Fred Mills doesn't just recount a structural failure; he exposes how political desperation and financial incentives can override the immutable laws of physics. While many reports focus on the engineering specs of the Ituango Dam, Mills anchors the disaster in the human and historical context of Colombia's most violent region, arguing that the dam was never just a power plant—it was a geopolitical gamble that went catastrophically wrong.

The Weight of History

Mills begins by establishing the sheer scale of the ambition before revealing the fragility of the foundation. He notes that the project was "Central to Colombia's ambitions to become energy independent and part of its massive infrastructure building boom." This framing is crucial because it explains why the stakes were so high. The author details a population boom that added the equivalent of Australia's entire population to Colombia in just a few decades, creating a desperate need for power that the aging grid could not meet.

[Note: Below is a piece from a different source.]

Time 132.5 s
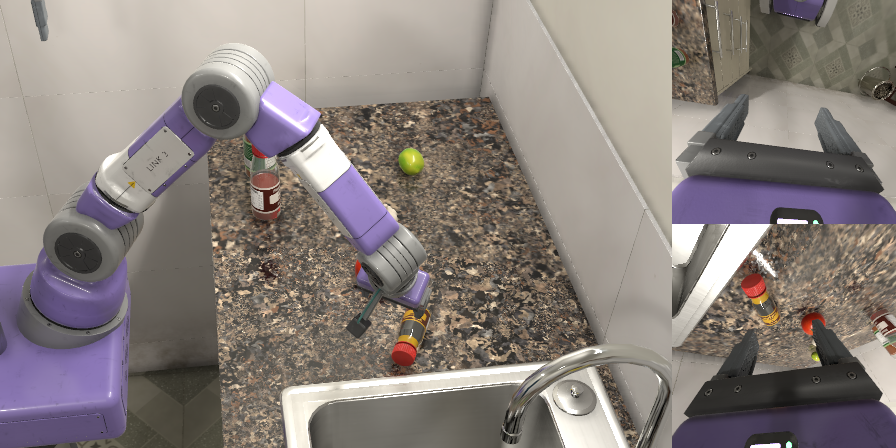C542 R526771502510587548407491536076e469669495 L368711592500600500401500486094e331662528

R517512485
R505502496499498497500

Why Colombia’s $4bn dam broke

The narrative takes a darker turn as Mills connects the construction site to the region's bloody past. He writes, "The dam's reservoir is thought to cover dozens of mass graves," citing estimates of thousands of murders and forced disappearances in the area between 1990 and 2016. This is not merely background color; it is the core of the tragedy. The government marketed the dam as a path to peace, yet the construction process was marred by corruption and rushed timelines. Mills points out that the project was "marketed by the government as a step forward from that violence," a claim that rings hollow when the site itself is built over a graveyard. Critics might argue that infrastructure development inevitably displaces communities and disrupts history, but Mills effectively demonstrates that in this case, the political urgency to "bring peace and prosperity" blinded engineers to the very real risks of building on such unstable ground.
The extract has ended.